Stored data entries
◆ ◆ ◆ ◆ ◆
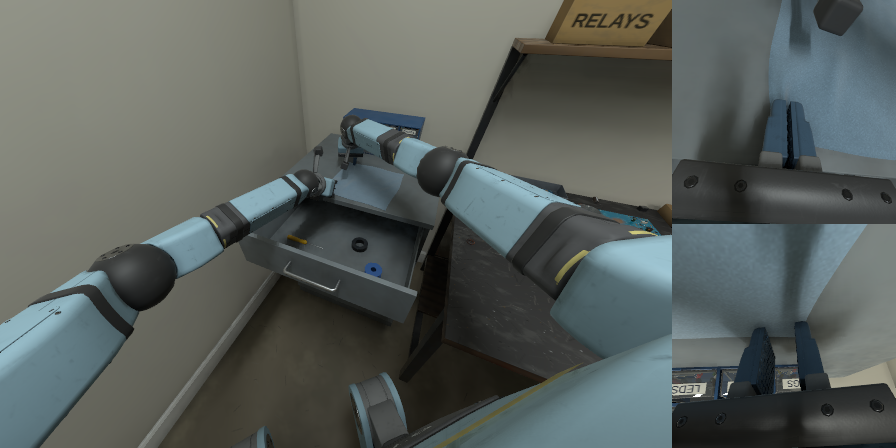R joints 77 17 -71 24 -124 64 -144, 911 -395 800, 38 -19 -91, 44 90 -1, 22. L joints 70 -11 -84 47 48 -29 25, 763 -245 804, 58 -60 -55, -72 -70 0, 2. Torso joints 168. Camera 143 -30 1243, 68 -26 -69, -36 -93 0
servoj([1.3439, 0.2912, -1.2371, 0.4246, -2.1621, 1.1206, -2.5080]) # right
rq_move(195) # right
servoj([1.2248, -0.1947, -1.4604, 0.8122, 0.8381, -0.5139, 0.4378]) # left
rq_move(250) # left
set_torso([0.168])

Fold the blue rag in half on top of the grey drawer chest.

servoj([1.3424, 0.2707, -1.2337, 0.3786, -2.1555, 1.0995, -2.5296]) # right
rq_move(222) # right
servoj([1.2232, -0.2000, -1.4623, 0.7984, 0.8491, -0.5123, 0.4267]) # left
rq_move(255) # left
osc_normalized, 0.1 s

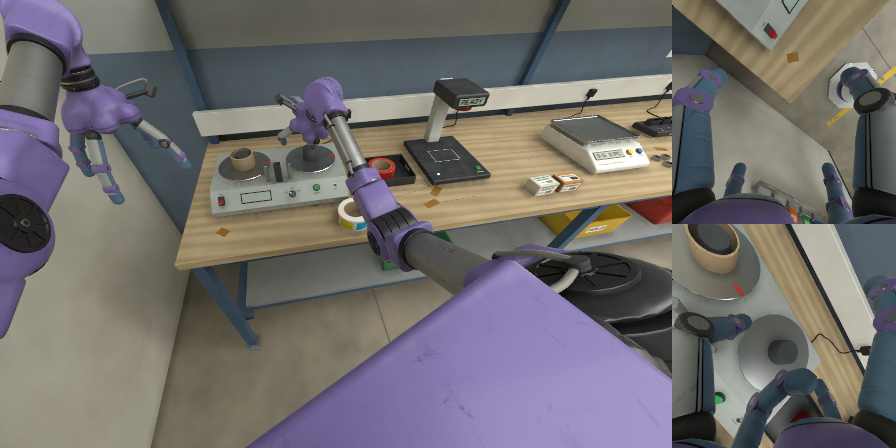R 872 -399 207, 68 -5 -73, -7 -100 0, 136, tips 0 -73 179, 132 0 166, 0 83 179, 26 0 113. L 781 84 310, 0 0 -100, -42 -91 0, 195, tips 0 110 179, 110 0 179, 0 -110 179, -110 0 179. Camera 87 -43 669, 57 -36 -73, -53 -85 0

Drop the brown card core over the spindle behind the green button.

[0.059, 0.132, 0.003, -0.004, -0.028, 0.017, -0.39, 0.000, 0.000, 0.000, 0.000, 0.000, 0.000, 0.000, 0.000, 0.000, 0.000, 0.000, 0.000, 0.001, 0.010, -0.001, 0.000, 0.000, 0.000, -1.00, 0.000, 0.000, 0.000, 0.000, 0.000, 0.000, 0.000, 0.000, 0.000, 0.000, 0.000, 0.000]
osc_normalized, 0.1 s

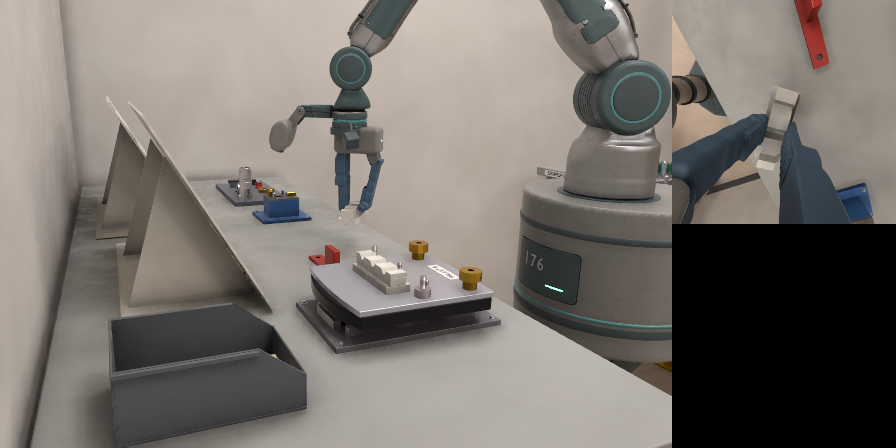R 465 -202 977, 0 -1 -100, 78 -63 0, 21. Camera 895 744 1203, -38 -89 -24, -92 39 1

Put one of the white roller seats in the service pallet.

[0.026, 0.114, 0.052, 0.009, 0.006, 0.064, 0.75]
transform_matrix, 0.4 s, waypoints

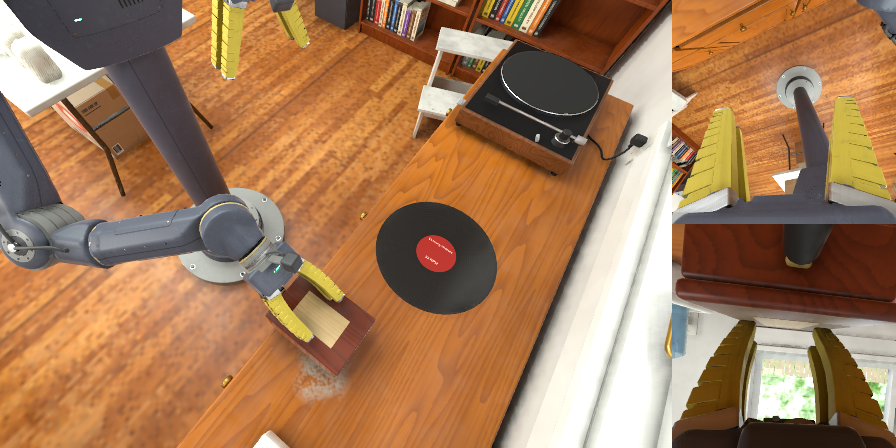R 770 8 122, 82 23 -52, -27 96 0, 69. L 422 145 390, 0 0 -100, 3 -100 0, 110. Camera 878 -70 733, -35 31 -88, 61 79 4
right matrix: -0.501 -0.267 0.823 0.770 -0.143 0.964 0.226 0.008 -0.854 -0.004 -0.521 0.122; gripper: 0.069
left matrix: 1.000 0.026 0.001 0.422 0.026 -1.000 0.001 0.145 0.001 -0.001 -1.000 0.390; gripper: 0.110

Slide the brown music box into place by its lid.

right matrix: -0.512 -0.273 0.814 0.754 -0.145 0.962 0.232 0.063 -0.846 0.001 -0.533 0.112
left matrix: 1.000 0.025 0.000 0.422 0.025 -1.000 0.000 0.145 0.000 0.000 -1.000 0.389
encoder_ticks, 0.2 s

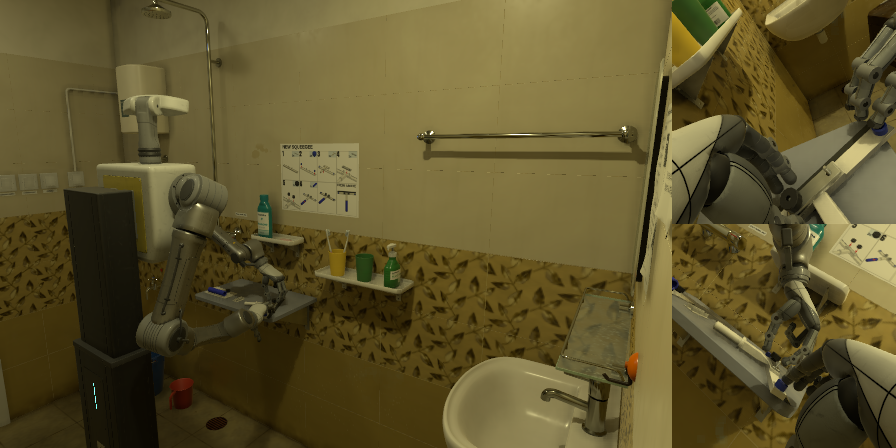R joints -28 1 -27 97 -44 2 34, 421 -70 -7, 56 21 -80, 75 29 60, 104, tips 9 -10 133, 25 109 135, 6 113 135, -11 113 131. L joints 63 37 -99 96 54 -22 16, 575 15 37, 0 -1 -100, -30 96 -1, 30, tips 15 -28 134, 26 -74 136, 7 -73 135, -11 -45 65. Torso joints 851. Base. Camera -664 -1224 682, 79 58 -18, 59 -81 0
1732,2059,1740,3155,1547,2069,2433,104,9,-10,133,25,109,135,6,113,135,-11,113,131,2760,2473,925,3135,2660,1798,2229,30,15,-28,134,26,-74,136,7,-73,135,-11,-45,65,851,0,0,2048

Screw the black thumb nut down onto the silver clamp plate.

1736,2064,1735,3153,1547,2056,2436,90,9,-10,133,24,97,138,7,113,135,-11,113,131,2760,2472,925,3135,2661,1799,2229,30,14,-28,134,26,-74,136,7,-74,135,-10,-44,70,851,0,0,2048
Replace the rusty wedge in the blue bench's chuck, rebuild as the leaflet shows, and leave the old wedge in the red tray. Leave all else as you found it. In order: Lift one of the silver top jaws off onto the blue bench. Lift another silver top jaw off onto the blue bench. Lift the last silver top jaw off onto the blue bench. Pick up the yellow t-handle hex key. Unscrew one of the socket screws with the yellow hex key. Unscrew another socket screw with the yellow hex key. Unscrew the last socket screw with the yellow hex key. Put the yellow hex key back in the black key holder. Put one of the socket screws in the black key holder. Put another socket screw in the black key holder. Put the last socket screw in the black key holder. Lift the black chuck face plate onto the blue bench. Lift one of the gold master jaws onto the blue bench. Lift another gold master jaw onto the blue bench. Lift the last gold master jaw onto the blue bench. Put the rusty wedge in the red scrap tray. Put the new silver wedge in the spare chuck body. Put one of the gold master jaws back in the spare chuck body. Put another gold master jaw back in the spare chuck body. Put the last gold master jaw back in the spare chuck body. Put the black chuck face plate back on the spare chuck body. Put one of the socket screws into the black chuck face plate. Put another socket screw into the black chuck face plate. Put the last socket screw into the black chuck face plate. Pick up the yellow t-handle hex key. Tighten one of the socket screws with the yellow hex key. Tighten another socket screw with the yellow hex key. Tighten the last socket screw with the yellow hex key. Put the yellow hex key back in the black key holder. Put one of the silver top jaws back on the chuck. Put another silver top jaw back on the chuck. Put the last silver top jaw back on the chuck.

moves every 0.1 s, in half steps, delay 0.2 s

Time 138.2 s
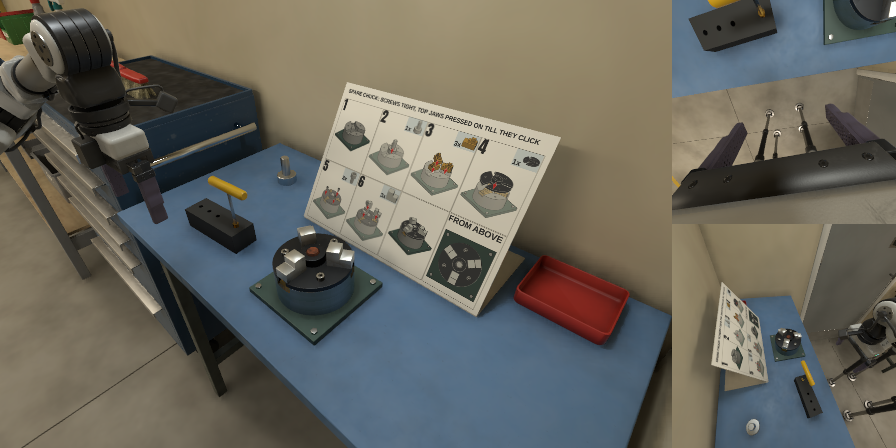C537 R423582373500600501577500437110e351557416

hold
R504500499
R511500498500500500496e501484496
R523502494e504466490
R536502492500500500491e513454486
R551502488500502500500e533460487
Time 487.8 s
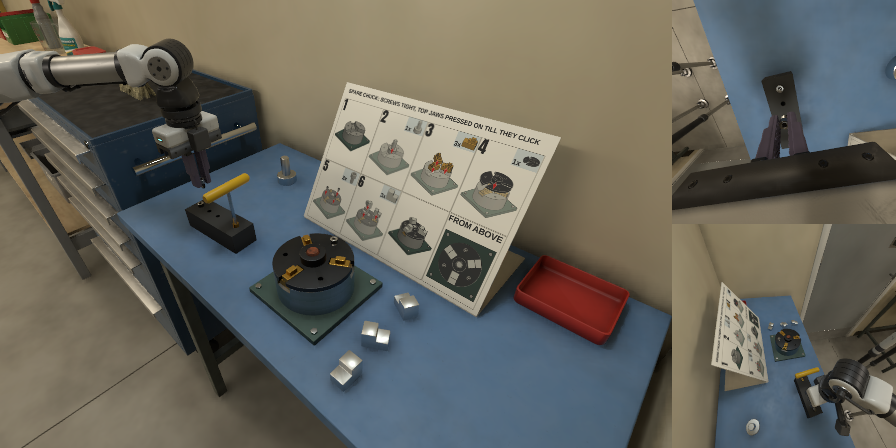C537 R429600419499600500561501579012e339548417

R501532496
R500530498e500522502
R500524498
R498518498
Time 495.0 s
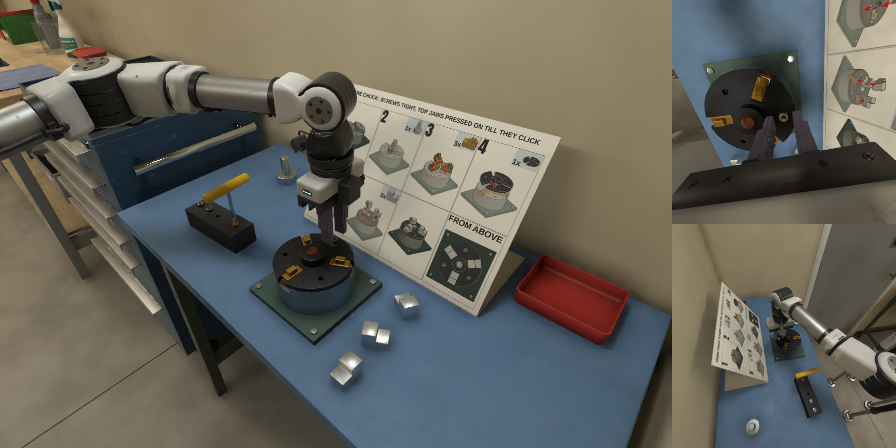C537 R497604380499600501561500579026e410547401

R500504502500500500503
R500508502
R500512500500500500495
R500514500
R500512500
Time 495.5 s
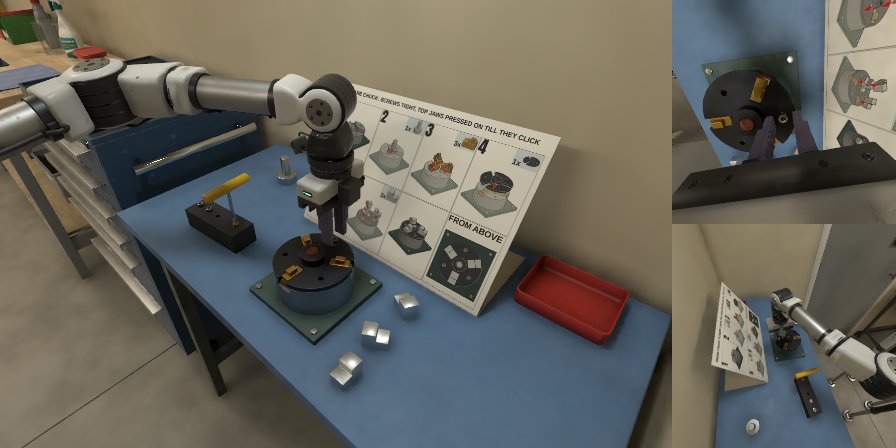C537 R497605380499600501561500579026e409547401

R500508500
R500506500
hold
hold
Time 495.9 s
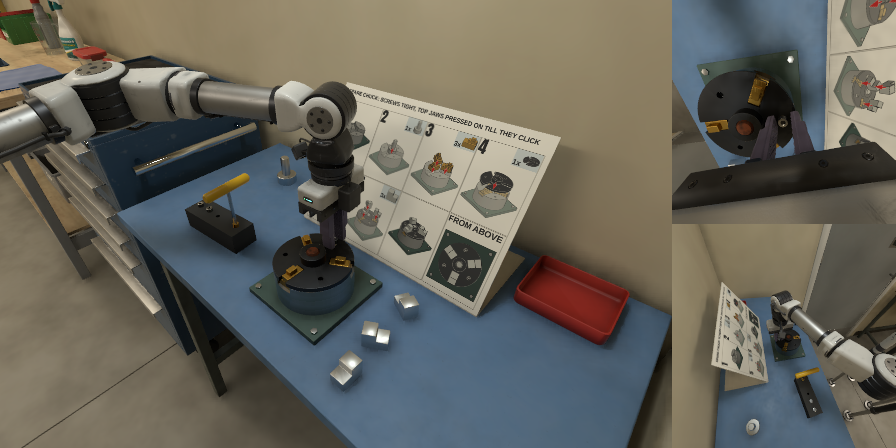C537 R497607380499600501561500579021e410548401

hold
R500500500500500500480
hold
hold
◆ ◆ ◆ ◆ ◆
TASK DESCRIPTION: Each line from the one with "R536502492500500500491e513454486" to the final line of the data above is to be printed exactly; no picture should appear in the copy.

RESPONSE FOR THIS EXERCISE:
R536502492500500500491e513454486
R551502488500502500500e533460487
Time 487.8 s
C537 R429600419499600500561501579012e339548417

R501532496
R500530498e500522502
R500524498
R498518498
Time 495.0 s
C537 R497604380499600501561500579026e410547401

R500504502500500500503
R500508502
R500512500500500500495
R500514500
R500512500
Time 495.5 s
C537 R497605380499600501561500579026e409547401

R500508500
R500506500
hold
hold
Time 495.9 s
C537 R497607380499600501561500579021e410548401

hold
R500500500500500500480
hold
hold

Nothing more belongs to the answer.